Sound and Emotion in Urban Ritual in Early Modern Spain
This paper considers how the historian might go beyond the study of urban ritual as representational to assess its impact on participants and spectators through analysis of the social and cultural processes that lay behind that experience, and of the perceptual discourses that gave it meaning and significance for all those present. It takes as a starting-point three basic premises: first, that urban processions were quintessentially performative acts with a dynamic fluidity that generated multiple simultaneous meanings and possible interpretations through their diverse sensory elements and the spaces through which they passed. Edward Muir describes how the senses were stimulated ‘through musical performances, artistic splendour and sumptuous display’ to make processions more attractive and memorable for the populace (Muir 2005 : 254), yet the contribution of sound, and specifically music, to that impact has been little analysed. Second, that in attempting to interrogate the experience of urban ritual in the past, a combined approach to historical contextualisation of the senses and of the emotions is desirable, as recently advocated by Rob Boddice and Mark Smith with regard to historical experience in general, which, in their words: ‘was constructed out of situated feelings, admixtures of situated historical affective categories that do not make sense considered simply as “emotion” or “sense” (Boddice & Smith 2020: 1). Third, that in terms of situating the performative experience of historical processions, I suggest it might be useful to bring together the notion of acoustic communities from Sound Studies with that of emotional communities from History of Emotions. Brief case studies of different types of processions held in early modern Spain with be considered from these perspectives.
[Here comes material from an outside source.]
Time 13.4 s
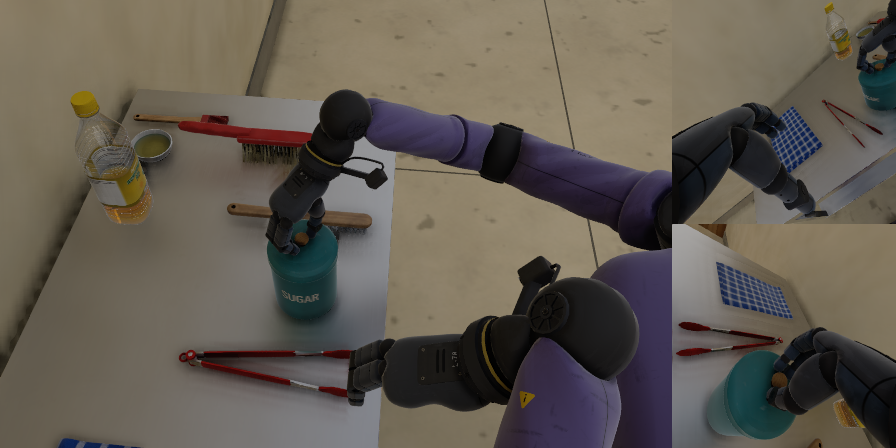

Prof. dr. Tess Knighton is an ICREA Research Professor affiliated to the Universitat Autònoma de Barcelona, and an Emeritus Fellow of Clare College, Cambridge. She is also founder and co-editor (with Helen Deeming) of the Studies in Medieval and Renaissance Music series for The Boydell Press (from 2003). Since her doctoral thesis on music and musicians at the court of Ferdinand of Aragon (1984), she has focused her research on the music and culture of late medieval and early modern Spain, and has published widely in that area. Recent publications include Companion to Music in the Time of the Catholic Monarchs (Brill, 2017) and, with Kenneth Kreitner, The Music of Juan de Anchieta (Routledge, 2021). Since she moved to Barcelona in 2011, she has carried out new archival research relating to daily musical life in the urban context, and co-edited (with Ascensión Mazuela-Anguita) the collection of essays entitled Hearing the City in Early Modern Europe (Brepols, 2018). She is currently PI of an ERC Advanced Grant project (ERC-2021-ADG, no.101054069) entitled: How Processions Moved: Sound and Space in the Performance of Urban Ritual, c.1400-c.1700.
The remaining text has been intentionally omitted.